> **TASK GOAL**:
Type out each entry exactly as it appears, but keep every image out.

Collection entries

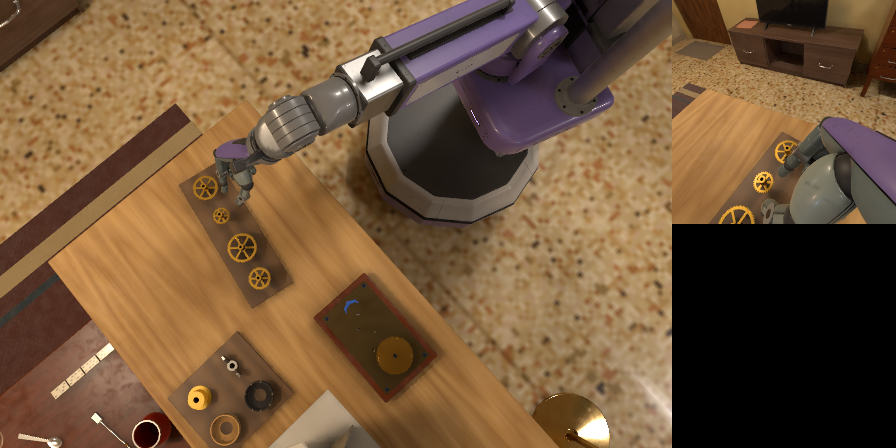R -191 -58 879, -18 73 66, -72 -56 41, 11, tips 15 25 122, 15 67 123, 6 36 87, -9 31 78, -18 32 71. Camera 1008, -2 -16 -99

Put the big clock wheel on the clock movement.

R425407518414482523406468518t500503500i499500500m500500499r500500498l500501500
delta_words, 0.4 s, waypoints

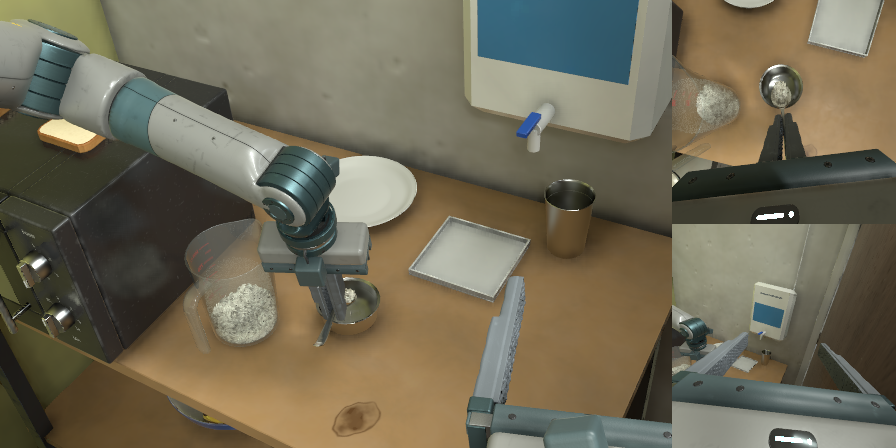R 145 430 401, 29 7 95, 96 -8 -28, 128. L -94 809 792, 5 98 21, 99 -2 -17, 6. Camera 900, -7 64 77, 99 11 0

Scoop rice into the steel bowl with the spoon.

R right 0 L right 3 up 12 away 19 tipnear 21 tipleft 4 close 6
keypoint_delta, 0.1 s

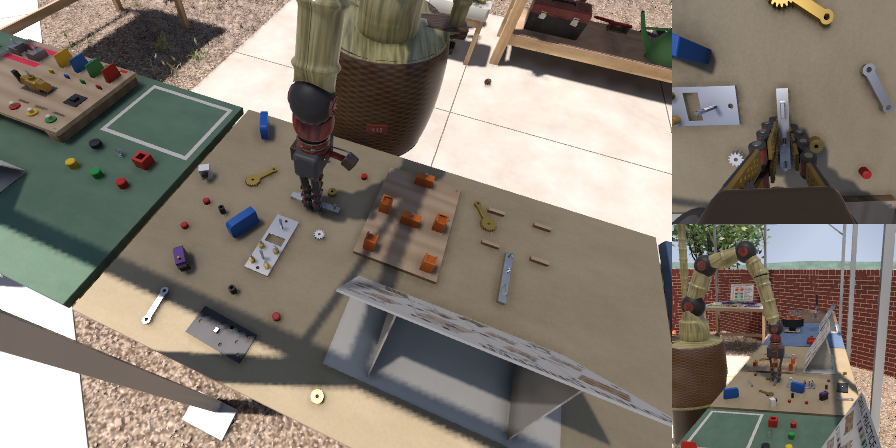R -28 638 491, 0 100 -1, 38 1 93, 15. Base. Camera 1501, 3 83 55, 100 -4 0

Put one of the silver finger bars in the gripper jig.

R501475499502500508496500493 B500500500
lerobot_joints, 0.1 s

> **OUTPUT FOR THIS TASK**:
R -191 -58 879, -18 73 66, -72 -56 41, 11, tips 15 25 122, 15 67 123, 6 36 87, -9 31 78, -18 32 71. Camera 1008, -2 -16 -99

Put the big clock wheel on the clock movement.

R425407518414482523406468518t500503500i499500500m500500499r500500498l500501500
delta_words, 0.4 s, waypoints

R 145 430 401, 29 7 95, 96 -8 -28, 128. L -94 809 792, 5 98 21, 99 -2 -17, 6. Camera 900, -7 64 77, 99 11 0

Scoop rice into the steel bowl with the spoon.

R right 0 L right 3 up 12 away 19 tipnear 21 tipleft 4 close 6
keypoint_delta, 0.1 s

R -28 638 491, 0 100 -1, 38 1 93, 15. Base. Camera 1501, 3 83 55, 100 -4 0

Put one of the silver finger bars in the gripper jig.

R501475499502500508496500493 B500500500
lerobot_joints, 0.1 s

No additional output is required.